Confortará mi alma;
Me guiará por sendas de justicia por amor de su nombre.
Salmo 23:3

El honor de un pastor

En los tiempos de los hebreos, hacer mención del nombre de una persona era hablar de su honor. De la relevancia que tenía en la sociedad en la que vivía. Implicaba quién era y cómo hacía las cosas. 

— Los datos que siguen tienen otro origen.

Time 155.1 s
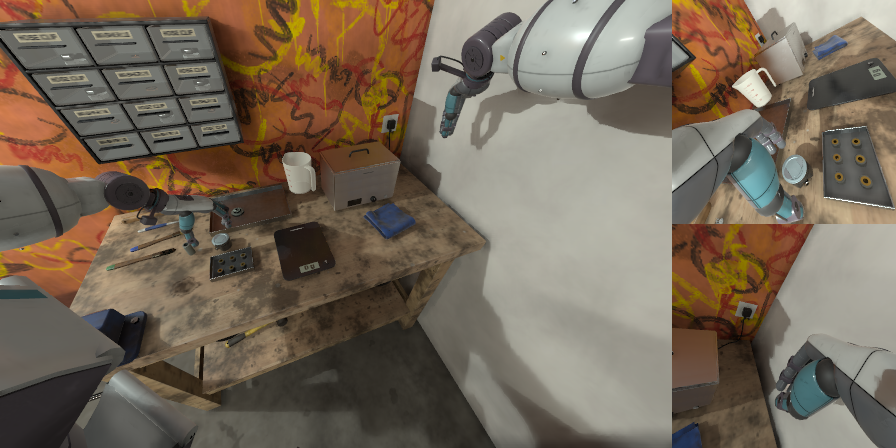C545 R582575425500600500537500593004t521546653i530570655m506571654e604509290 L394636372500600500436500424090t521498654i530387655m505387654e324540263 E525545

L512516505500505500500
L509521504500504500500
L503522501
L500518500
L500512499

El renombre de un pastor estaba en su ganado. Ovejas mal cuidadas, heridas, con la lana estropeada, agitadas, desperdigadas y desobedientes decían poco bueno de quien las cuidaba. Por el contrario, unas ovejas en las que se apreciaba robustez, fortaleza y belleza hablaban bien de su pastor. Se podía saber si éste amaba a sus animales, si era diligente en llevarlos a buenos pastos y si estaba atento a que no se perdieran o un depredador los atacara.

El honor de Dios

En ese sentido, Dios se compara como un pastor que tiene como ovejas a un pueblo. Y es el tipo de vida de este pueblo el que da distinción y honra a su nombre. Si sus caminos son rectos, si la historia que han trazado es justa.

Sin embargo, en todo el Antiguo Testamento parece que Dios pone en riesgo su honor al mezclarse con Israel, el cual ha tenido poco de honroso. Como si hubiera hecho una mala apuesta y además fuera él el responsable. Escogió a una familia para hacerla grande entre las naciones (Gn 12:1-3) y todo le ha salido mal. ¿De verdad es así? Este salmo habla de que él llevará, finalmente, a sus ovejas por un camino recto. Él finalmente dará honor a su nombre cuando perfeccione su obra redentora.

Es tremendamente esperanzador que Dios haya mezclado nuestra vida con su nombre. Implica que finalmente todo lo creado podrá mirar a sus ovejas y las verán llenas de belleza. Se podrá decir: “¡este es sin duda el mejor de los pastores!”.